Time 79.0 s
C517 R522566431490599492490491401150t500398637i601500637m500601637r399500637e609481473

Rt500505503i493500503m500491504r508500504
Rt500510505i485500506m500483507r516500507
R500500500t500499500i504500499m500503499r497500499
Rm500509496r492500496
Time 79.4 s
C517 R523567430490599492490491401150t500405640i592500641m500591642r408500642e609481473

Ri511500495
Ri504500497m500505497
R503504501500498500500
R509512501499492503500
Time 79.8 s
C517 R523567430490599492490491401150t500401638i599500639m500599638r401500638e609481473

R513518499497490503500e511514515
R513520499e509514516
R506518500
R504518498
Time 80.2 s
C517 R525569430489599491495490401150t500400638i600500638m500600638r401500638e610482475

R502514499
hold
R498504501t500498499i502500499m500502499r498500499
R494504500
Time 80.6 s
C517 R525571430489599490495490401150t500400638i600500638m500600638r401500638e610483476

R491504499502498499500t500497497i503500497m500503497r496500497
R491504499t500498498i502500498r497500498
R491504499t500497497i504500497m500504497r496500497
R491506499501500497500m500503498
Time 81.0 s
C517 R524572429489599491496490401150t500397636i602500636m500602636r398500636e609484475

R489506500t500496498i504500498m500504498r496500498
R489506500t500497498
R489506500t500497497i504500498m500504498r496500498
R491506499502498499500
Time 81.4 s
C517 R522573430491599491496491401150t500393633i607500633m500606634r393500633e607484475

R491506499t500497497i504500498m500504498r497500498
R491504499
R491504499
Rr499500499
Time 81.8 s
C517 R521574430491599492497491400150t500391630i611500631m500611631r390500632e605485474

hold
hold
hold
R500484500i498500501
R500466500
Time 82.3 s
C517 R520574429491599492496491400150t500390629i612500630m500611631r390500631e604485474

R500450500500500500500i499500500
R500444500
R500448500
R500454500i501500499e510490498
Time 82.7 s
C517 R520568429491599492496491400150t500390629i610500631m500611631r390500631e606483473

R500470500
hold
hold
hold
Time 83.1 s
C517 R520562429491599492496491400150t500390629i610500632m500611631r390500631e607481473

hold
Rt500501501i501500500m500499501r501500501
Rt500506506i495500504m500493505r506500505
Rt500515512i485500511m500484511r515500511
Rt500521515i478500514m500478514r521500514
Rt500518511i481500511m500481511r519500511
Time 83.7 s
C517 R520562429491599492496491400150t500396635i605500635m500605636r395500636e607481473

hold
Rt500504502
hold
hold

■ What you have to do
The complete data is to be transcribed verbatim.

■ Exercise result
Time 79.0 s
C517 R522566431490599492490491401150t500398637i601500637m500601637r399500637e609481473

Rt500505503i493500503m500491504r508500504
Rt500510505i485500506m500483507r516500507
R500500500t500499500i504500499m500503499r497500499
Rm500509496r492500496
Time 79.4 s
C517 R523567430490599492490491401150t500405640i592500641m500591642r408500642e609481473

Ri511500495
Ri504500497m500505497
R503504501500498500500
R509512501499492503500
Time 79.8 s
C517 R523567430490599492490491401150t500401638i599500639m500599638r401500638e609481473

R513518499497490503500e511514515
R513520499e509514516
R506518500
R504518498
Time 80.2 s
C517 R525569430489599491495490401150t500400638i600500638m500600638r401500638e610482475

R502514499
hold
R498504501t500498499i502500499m500502499r498500499
R494504500
Time 80.6 s
C517 R525571430489599490495490401150t500400638i600500638m500600638r401500638e610483476

R491504499502498499500t500497497i503500497m500503497r496500497
R491504499t500498498i502500498r497500498
R491504499t500497497i504500497m500504497r496500497
R491506499501500497500m500503498
Time 81.0 s
C517 R524572429489599491496490401150t500397636i602500636m500602636r398500636e609484475

R489506500t500496498i504500498m500504498r496500498
R489506500t500497498
R489506500t500497497i504500498m500504498r496500498
R491506499502498499500
Time 81.4 s
C517 R522573430491599491496491401150t500393633i607500633m500606634r393500633e607484475

R491506499t500497497i504500498m500504498r497500498
R491504499
R491504499
Rr499500499
Time 81.8 s
C517 R521574430491599492497491400150t500391630i611500631m500611631r390500632e605485474

hold
hold
hold
R500484500i498500501
R500466500
Time 82.3 s
C517 R520574429491599492496491400150t500390629i612500630m500611631r390500631e604485474

R500450500500500500500i499500500
R500444500
R500448500
R500454500i501500499e510490498
Time 82.7 s
C517 R520568429491599492496491400150t500390629i610500631m500611631r390500631e606483473

R500470500
hold
hold
hold
Time 83.1 s
C517 R520562429491599492496491400150t500390629i610500632m500611631r390500631e607481473

hold
Rt500501501i501500500m500499501r501500501
Rt500506506i495500504m500493505r506500505
Rt500515512i485500511m500484511r515500511
Rt500521515i478500514m500478514r521500514
Rt500518511i481500511m500481511r519500511
Time 83.7 s
C517 R520562429491599492496491400150t500396635i605500635m500605636r395500636e607481473

hold
Rt500504502
hold
hold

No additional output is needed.